The Journey

November 12th, 2010 posted by Sukina Dada

Mohammad Dada, my cousin and little inspiration, was born on November 24, 2002 in Dar Es Salaam, Tanzania. While he was born healthy, he fell ill with yellow fever just three days after his birth. Unfortunately, he wasn’t treated in time and his health began to take a rapid decline. Over the next few years Muhammad was frequently in and out of hospitals. He lost his sight and his hearing, the doctors were unsure as to what was really happening to him. His parents tirelessly searched for different treatment options for their son, but it became apparent that their homeland did not have enough resources and treatment options for their son to survive. When Mohammed was just three years old, his parents undertook a life altering decision by leaving everything they knew and venturing off to an unfamiliar place, Canada, hoping to give their son a chance at life.

The visits to hospitals continued in their new country. New struggles ensued as Mohammed battled frequent bouts of pneumonia. When he ate, he was unable to digest without having the food enter his lungs and so a feeding tube was put in place. Despite all the challenges, his family was hopeful that things would get better.

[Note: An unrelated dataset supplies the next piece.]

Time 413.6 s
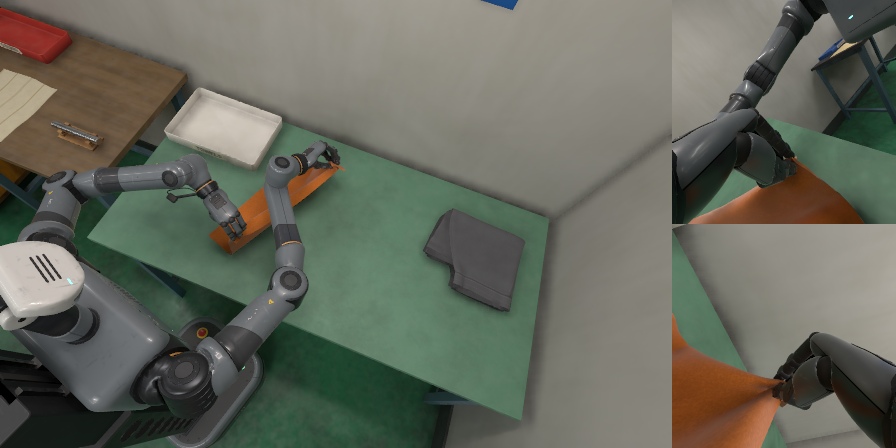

It was time to visit to the neurologist. The memory of the incident still stays with me. Muhammad squirmed in my lap, laughing every time my hands ran over his belly. I listened intently, my anger rising as the doctor spoke in his indifferent, monotone voice. It was as if Muhammad wasn’t there, as if he didn’t even exist. The neurologist explained, “He cannot hear or see, he will not be able to talk or walk. He may not even feel emotions – now you have to decide what you are going to do.” His tone still cold, he continued “you may also think about the group homes they have in Oakville, it is going to be hard taking care of him on your own.” He looked at us… I guess not realizing that he insulted everything we stood for.

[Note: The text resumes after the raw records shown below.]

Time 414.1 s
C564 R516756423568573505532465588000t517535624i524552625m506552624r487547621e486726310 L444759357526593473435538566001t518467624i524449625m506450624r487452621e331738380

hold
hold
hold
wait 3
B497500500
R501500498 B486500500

I couldn’t help but mutter, “He is right here”. The doctor’s heartless attitude left me in disbelief. He was talking about Mohammed as if he wasn’t human. He didn’t know or care to inquire about anything regarding our little Muhammad’s personality. About how he would laugh with excitement, feeling the cool breeze from the open car window; how he cried, tears filling his eyes when he was afraid; and how he grunted, tilting his eyebrows when he grew angry. The doctor’s response was appalling. He knew nothing about Mohammed and how much joy he brought to his family. He spoke as if the tiny bundle of joy, fidgeting in my lap, was a doll: lifeless and just a toy.

muhammed_2

Muhammad sporting a tux at my sister (Akila’s) wedding reception

We went home that day with the doctor’s words ringing in our ears. Was he really asking us to decide whether or not Muhammad should live? We were confused. We knew that Muhammad wasn’t always critically ill. Yes, he was struggling with some disabilities, but he wasn’t always sick. He laughed with us, banging on his chair as usual. Why was everyone talking as if he was going to die? Granted, he had been in and out of hospitals many times, too many to count; but he always pulled through and it didn’t take long for him to jump right back to his usual mischievous self. That day, we made a decision to ignore the doctor. We were committed to taking care of Muhammad, allowing him to enjoy life.

Three years later, Muhammad has progressed a long way; physically he is stronger, being able to overcome sickness with less effort, intellectually he is smarter—responding to his environment more accurately. He has learned to grasp a marker and make a mess, and play a tiring game of throwing a ball and someone running to catch it. Above all, he has definitely become much more mischievous than before. Muhammad is his own person – no one tells him how to act or when to laugh. You and I may laugh after being told a joke but for Muhammad, he finds it funny when we twirl him around in his wheelchair or when we slightly tip his seat back so his face is towards the sky. When no one is beside him, Muhammad gets furious, sensing the lack of attention, like any 7-year-old child. In public, we often find ourselves overlooking the ignorant glances that scold us. You and I may frown when it’s time to go to school, but Muhammad on the other hand, frowns on the weekends because he misses it.

He may not communicate the way you and I do but his laughter, his eyes, and his touch speak a thousand words each day. He brings happiness to everyone around him. Muhammad, our little inspiration—without being able to speak, has taught us all so much.